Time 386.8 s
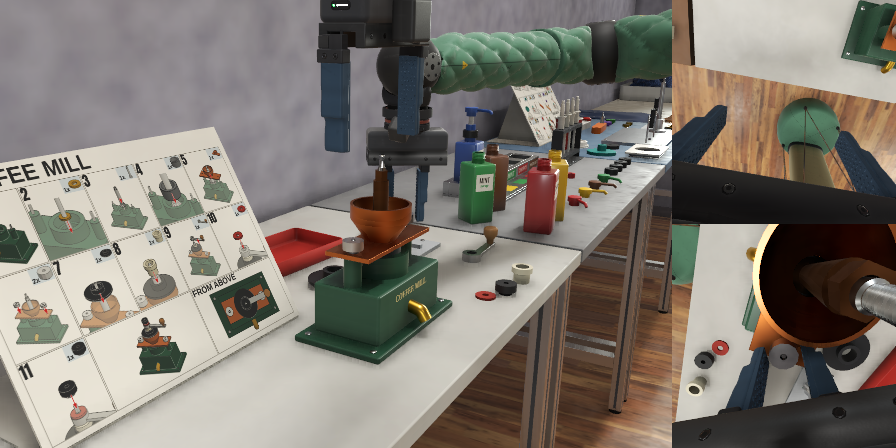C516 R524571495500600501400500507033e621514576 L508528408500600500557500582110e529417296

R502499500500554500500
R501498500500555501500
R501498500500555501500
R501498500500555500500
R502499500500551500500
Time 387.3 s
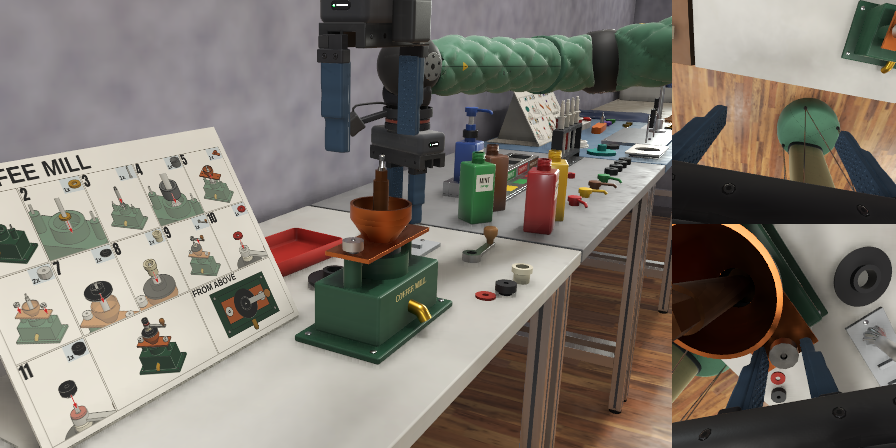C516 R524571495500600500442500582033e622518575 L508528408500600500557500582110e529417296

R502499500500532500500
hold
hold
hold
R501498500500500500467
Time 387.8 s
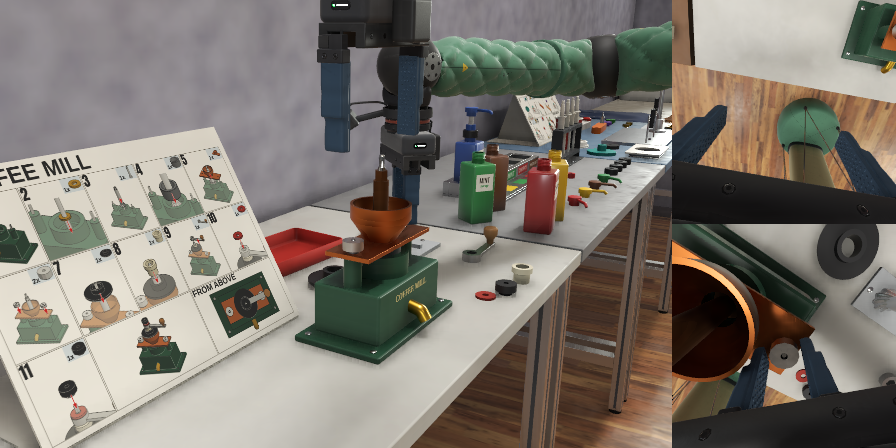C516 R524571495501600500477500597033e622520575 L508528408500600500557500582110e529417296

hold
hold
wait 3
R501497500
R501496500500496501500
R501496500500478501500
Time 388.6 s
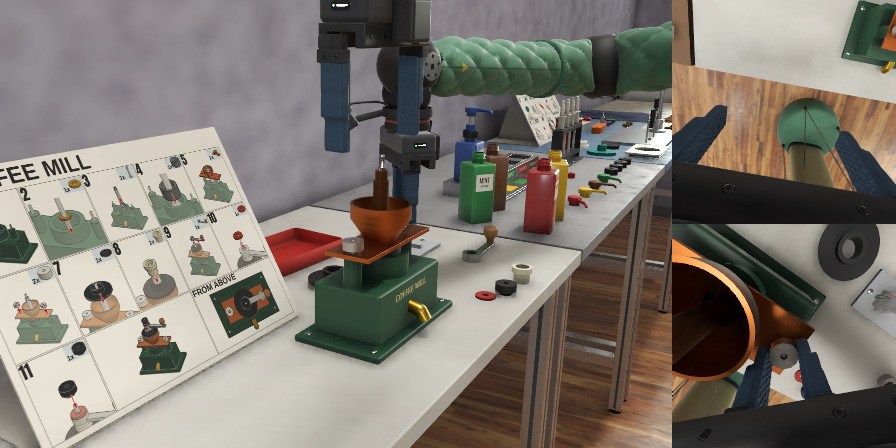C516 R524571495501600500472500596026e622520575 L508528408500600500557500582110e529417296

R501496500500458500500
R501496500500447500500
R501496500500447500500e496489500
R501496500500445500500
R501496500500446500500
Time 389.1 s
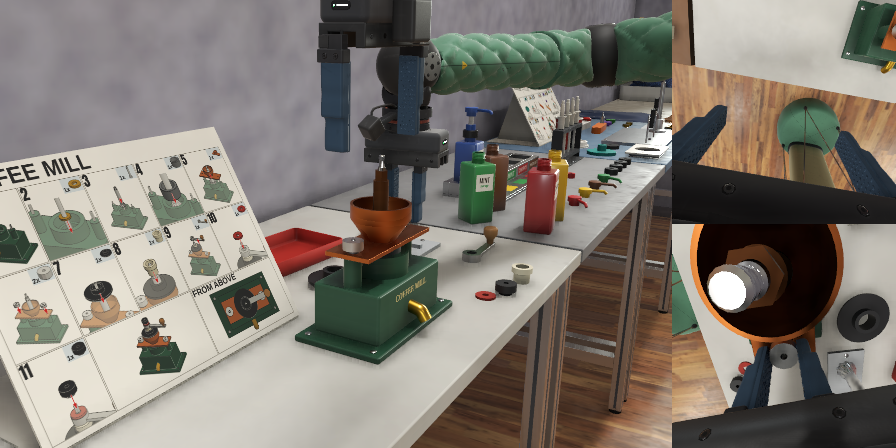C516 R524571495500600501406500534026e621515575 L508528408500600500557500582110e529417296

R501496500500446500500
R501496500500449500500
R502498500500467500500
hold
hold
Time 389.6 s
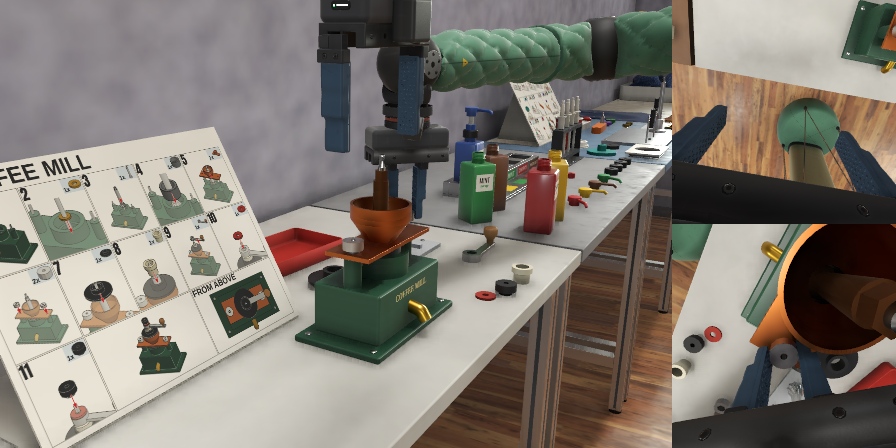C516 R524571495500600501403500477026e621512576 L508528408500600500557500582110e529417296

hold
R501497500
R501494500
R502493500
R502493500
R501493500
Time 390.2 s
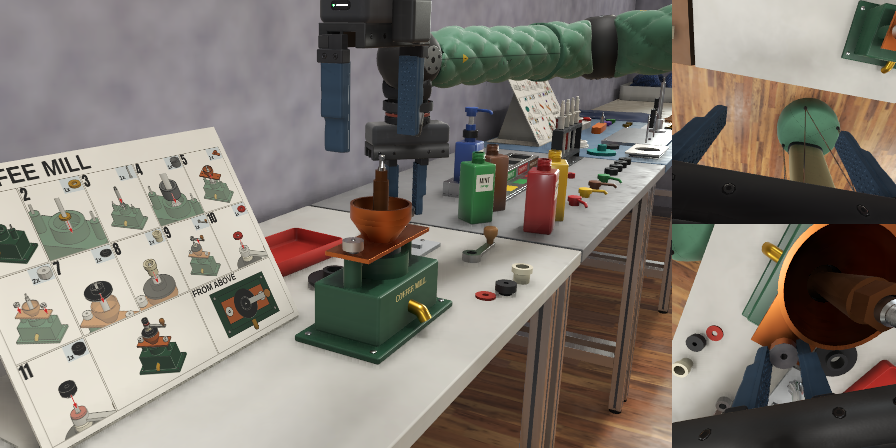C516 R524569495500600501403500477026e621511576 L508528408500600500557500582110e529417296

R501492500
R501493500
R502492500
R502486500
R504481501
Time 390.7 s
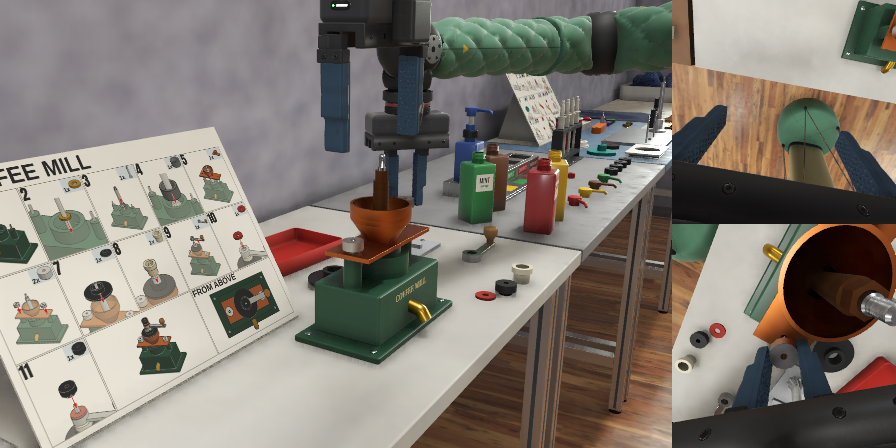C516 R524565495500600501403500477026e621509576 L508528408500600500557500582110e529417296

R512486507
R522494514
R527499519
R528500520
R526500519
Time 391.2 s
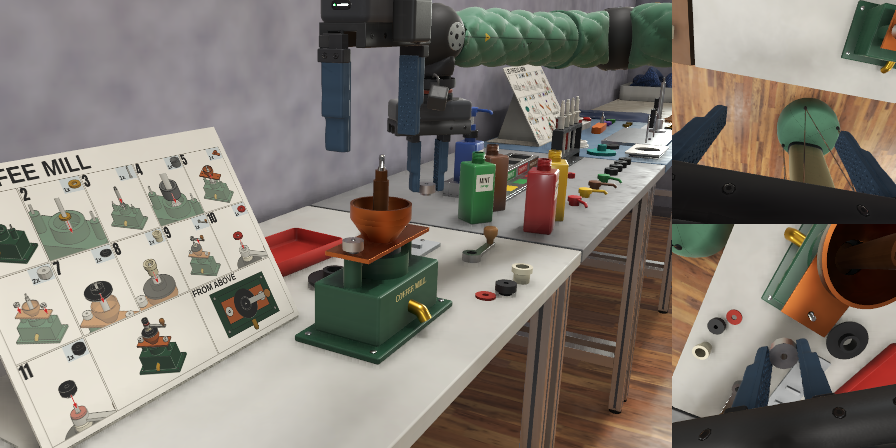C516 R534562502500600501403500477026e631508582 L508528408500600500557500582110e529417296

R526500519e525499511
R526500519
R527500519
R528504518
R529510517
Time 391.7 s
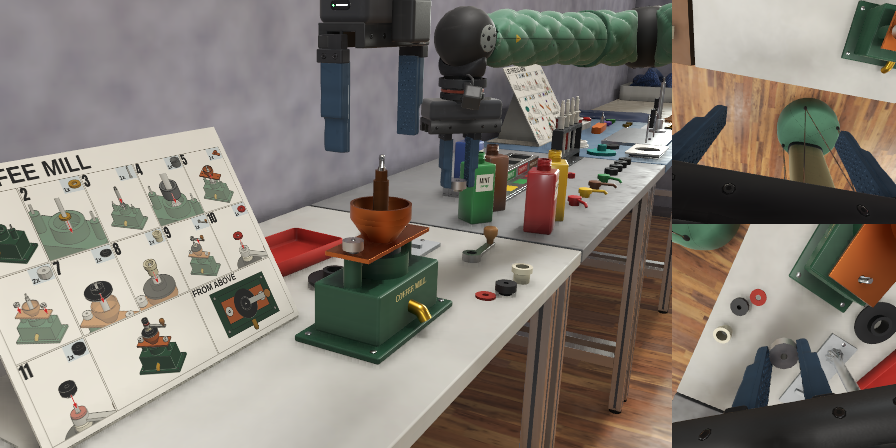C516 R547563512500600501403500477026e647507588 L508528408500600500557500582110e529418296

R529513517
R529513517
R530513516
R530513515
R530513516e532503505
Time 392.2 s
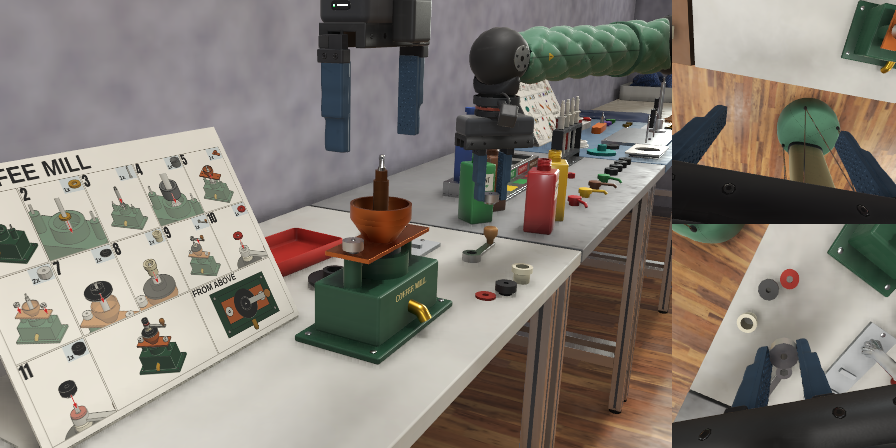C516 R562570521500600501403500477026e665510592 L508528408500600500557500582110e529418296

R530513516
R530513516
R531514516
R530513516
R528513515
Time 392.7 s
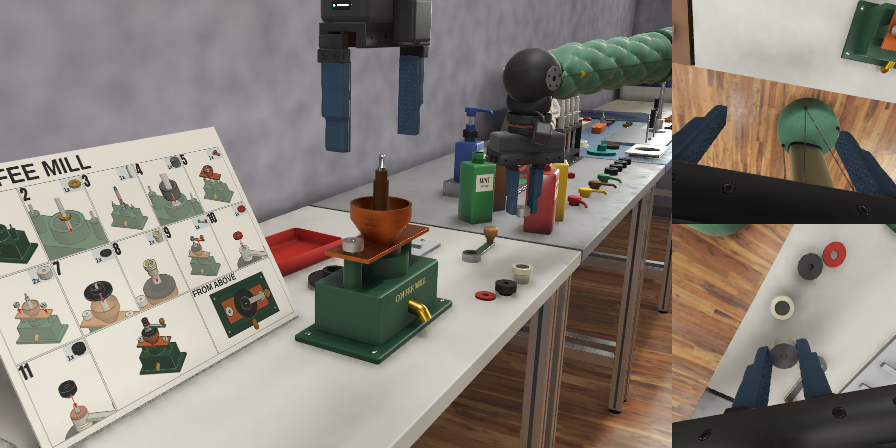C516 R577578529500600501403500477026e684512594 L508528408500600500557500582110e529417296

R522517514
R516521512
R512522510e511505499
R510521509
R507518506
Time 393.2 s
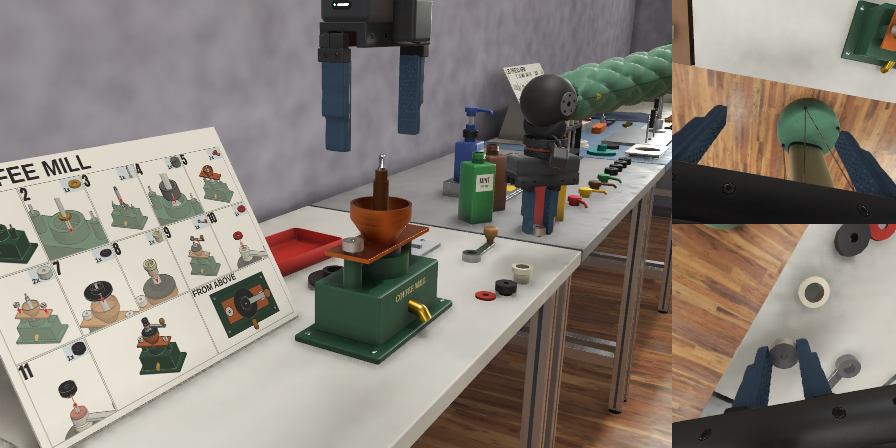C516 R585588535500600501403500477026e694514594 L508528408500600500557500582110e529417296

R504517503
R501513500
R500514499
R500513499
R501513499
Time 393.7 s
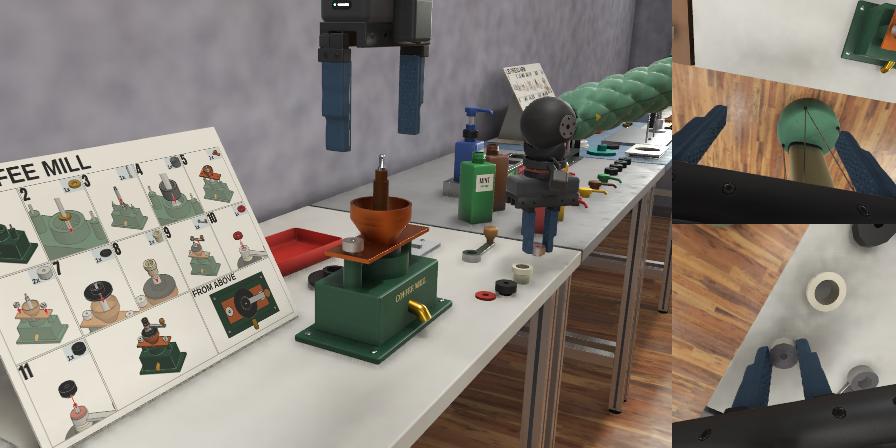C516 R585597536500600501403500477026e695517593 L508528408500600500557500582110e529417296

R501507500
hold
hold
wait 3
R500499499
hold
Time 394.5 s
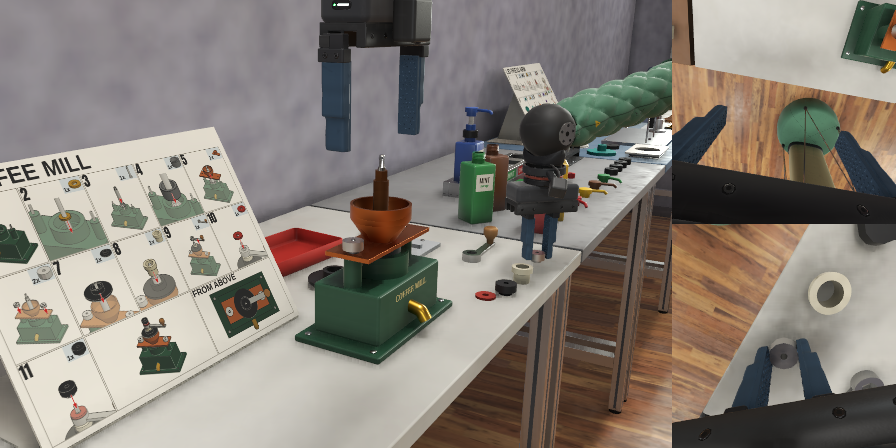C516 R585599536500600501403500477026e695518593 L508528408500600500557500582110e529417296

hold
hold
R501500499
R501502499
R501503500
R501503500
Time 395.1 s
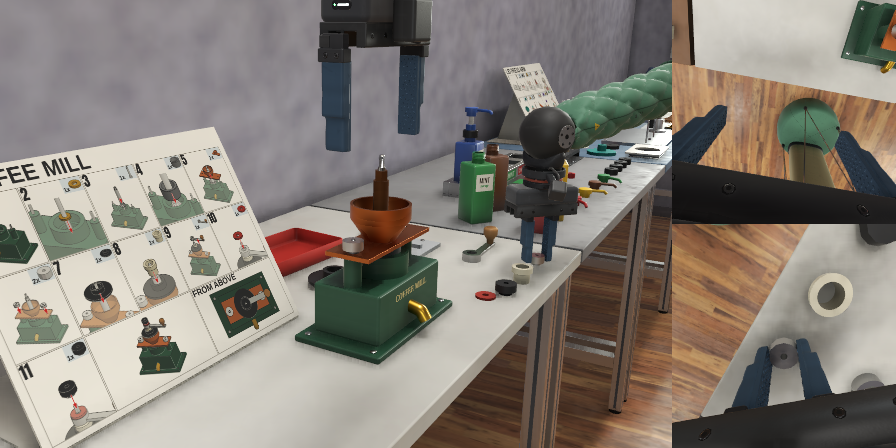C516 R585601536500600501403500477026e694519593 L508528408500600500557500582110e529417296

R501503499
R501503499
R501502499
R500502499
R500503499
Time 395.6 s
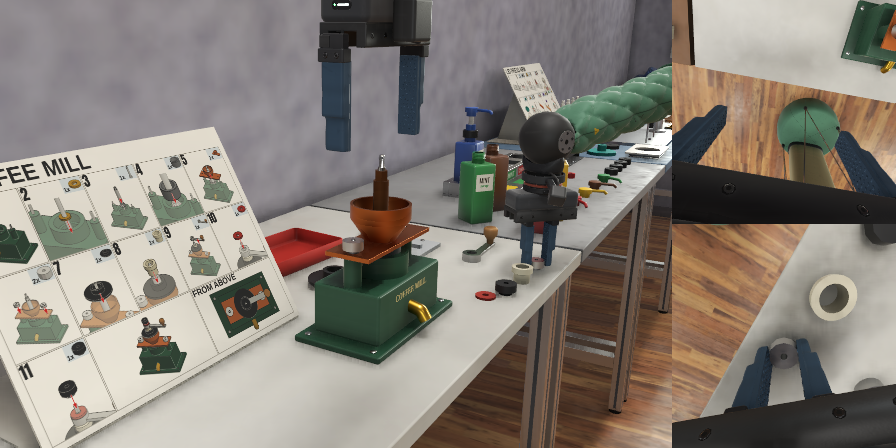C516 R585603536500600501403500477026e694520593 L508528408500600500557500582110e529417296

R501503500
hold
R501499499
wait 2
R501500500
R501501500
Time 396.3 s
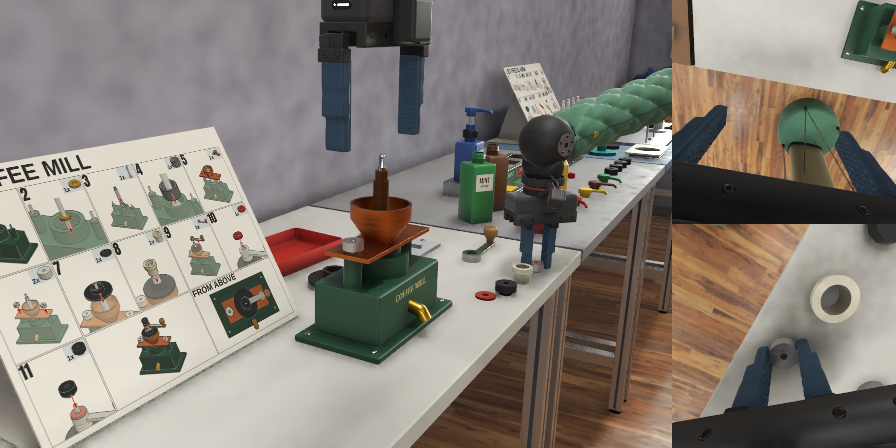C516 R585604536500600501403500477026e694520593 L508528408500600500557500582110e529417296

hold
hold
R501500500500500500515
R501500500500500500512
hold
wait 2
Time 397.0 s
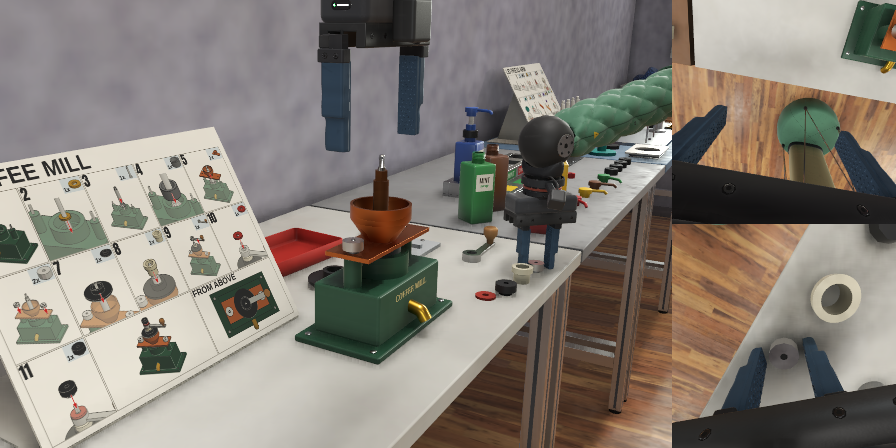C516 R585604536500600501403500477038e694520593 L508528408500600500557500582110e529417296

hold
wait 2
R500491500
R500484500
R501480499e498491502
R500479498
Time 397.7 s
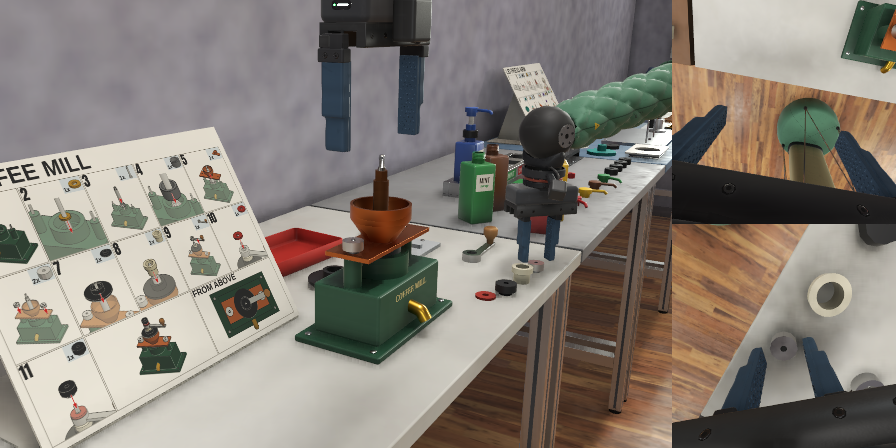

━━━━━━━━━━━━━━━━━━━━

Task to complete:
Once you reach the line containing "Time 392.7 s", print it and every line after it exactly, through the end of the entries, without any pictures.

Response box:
Time 392.7 s
C516 R577578529500600501403500477026e684512594 L508528408500600500557500582110e529417296

R522517514
R516521512
R512522510e511505499
R510521509
R507518506
Time 393.2 s
C516 R585588535500600501403500477026e694514594 L508528408500600500557500582110e529417296

R504517503
R501513500
R500514499
R500513499
R501513499
Time 393.7 s
C516 R585597536500600501403500477026e695517593 L508528408500600500557500582110e529417296

R501507500
hold
hold
wait 3
R500499499
hold
Time 394.5 s
C516 R585599536500600501403500477026e695518593 L508528408500600500557500582110e529417296

hold
hold
R501500499
R501502499
R501503500
R501503500
Time 395.1 s
C516 R585601536500600501403500477026e694519593 L508528408500600500557500582110e529417296

R501503499
R501503499
R501502499
R500502499
R500503499
Time 395.6 s
C516 R585603536500600501403500477026e694520593 L508528408500600500557500582110e529417296

R501503500
hold
R501499499
wait 2
R501500500
R501501500
Time 396.3 s
C516 R585604536500600501403500477026e694520593 L508528408500600500557500582110e529417296

hold
hold
R501500500500500500515
R501500500500500500512
hold
wait 2
Time 397.0 s
C516 R585604536500600501403500477038e694520593 L508528408500600500557500582110e529417296

hold
wait 2
R500491500
R500484500
R501480499e498491502
R500479498
Time 397.7 s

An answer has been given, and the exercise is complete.